Ariel, Taisto isimli bir emekçinin hikayesi. Herifin çalıştığı maden kapanıyor ve Taisto işsiz kalıyor. Babası intihar etmeden önce güneye gitmesini öğütlüyor oğluna.
Taisto kente geliyor ama ilkin parası çalınıyor, iş bulmakta zorlanıyor ve sürünüyor. Neyse bir emekçi kadın ile tanışıyor, o kadını, kadın da onu seviyor; işler düzeliyor gibi.
Sonra Taisto kendisini soyanlardan birini kıstırıyor; tam hesap soracakken polisler yakalıyor onu. Hapse tıkılıyor. Taisto’nun hapiste tanıştığı bir haydut ile firar ettiğini izliyoruz sonra.
Firarın ardından bir banka soygunuyla birlikte işler kızışıyorsa da final mutlu: Ariel isimli gemiyle maaile Meksika’ya.
Aki çok tatlı bir film çekmiş; kara mizahla yoğrulmuş bir kara film örneği. Daha iyisi Malatya’da kayısı.


LENİNGRAD COWBOYS GO AMERİCA, 1989
Leningrad Kovboyları Amerika’ya Gidiyor mahallemizin sevgilisi Aki’nin uzak ara en kötü filmi; devasa bir hayal kırıklığı, bir zevzeklik anıtı.

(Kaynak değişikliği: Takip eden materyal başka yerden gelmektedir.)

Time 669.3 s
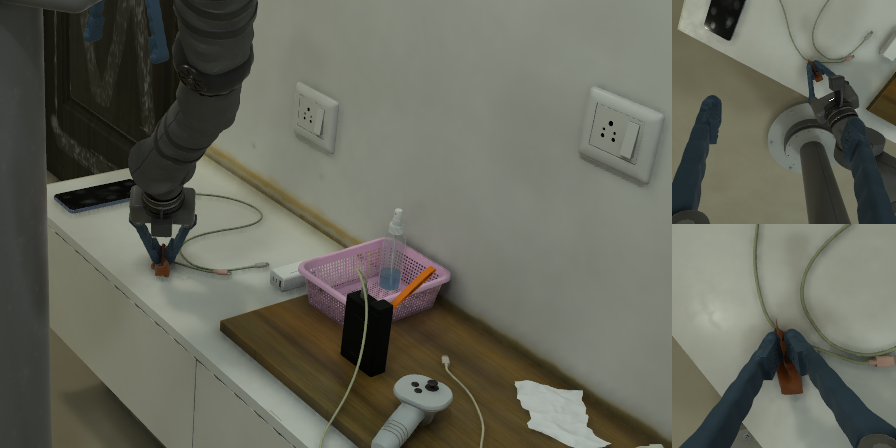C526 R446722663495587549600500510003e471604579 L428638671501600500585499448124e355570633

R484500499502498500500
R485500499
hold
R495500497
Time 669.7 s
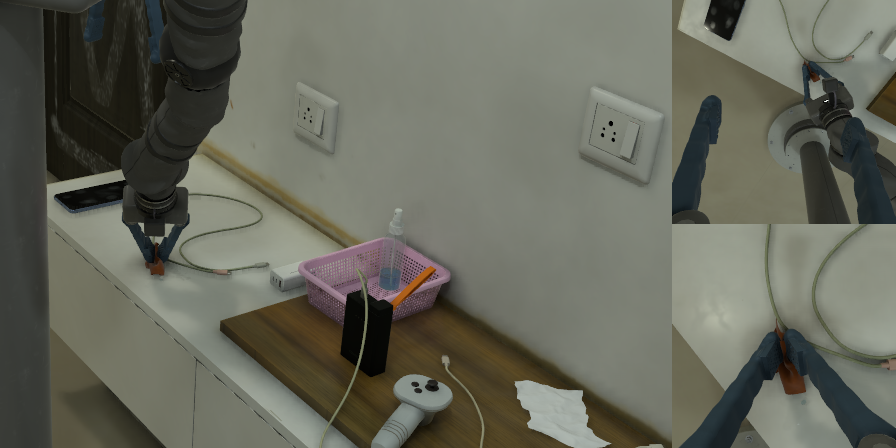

Bu sefaletin sorumlusu kuşkusuz zaman ve bütçe yetersizliği olmuş olmalı. Bence Aki bir senaryoyla değil, tercihen sigara paketlerinin, hatta kibrit kutularının üstune çiziktirdiği notlarla yola çıkmış. Tüm sahneleri doğaçlama çekmiş: mekanların kafasında oluşturduğu düşüncelerin ışığıyla. Yani Aki düşünmüş: Ulan bir kurmaca Rus rock gurubu yaratayım, görüntüleri ilginç olsun, yani saçları tepelerinde dümdüź, hic bükülmeden 1 metre uzasın; müzikçilerin ayaklarında uçları 134 metre uzunluğunda sipsivri pabuçlar olsun; üyelerin hepsi kara gözlükler taksın; bunların bir de Vladimir diye üçkaatçı bir menecerleri (Estragon içe dönüktü, menecer olamazdı) olsun. Ve Vladimir bunları alsın Leningrad’dan Amerika’ya götürsun meşhur etsin, demiş yönetmen.

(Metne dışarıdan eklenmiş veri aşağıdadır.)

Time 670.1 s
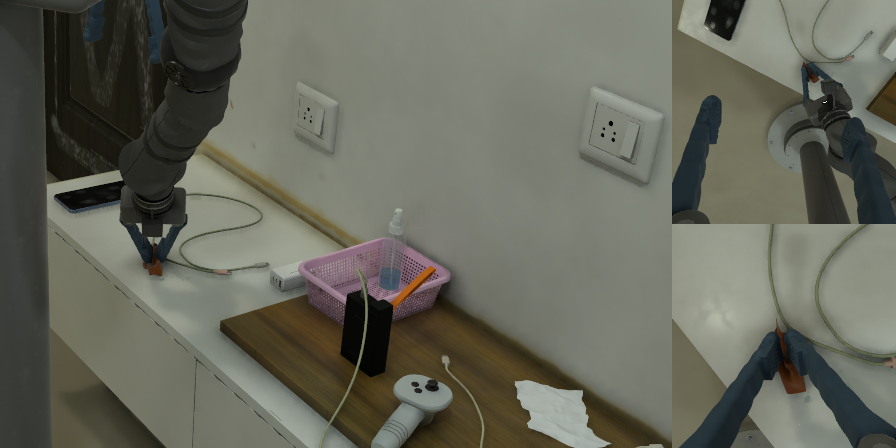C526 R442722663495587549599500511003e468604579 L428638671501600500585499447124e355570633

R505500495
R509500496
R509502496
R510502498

Ama Aki ancak 17 dakikalık bir orta metrajı dolduracak fıkaralıkta düşüncelerini 75 dakikaya yayınca sayısız tekrar olmuş, mizansenler cıvımış, benzer rock’n’roll’arla filmin akışi zedelenmiş, salla pati çekilen Tennessee ya da Louisiana ya da Meksika görüntüleri de işe yaramamış: gurubun finalde Meksika’da hit olması bile gereken etkiyi sağlamamış.
En zawallısı, Matti bile sahtekar Vladimir’de yeterince etkili olamamış! Aki bu seferlik affediyorum, bir daha çuvallarsan döverim!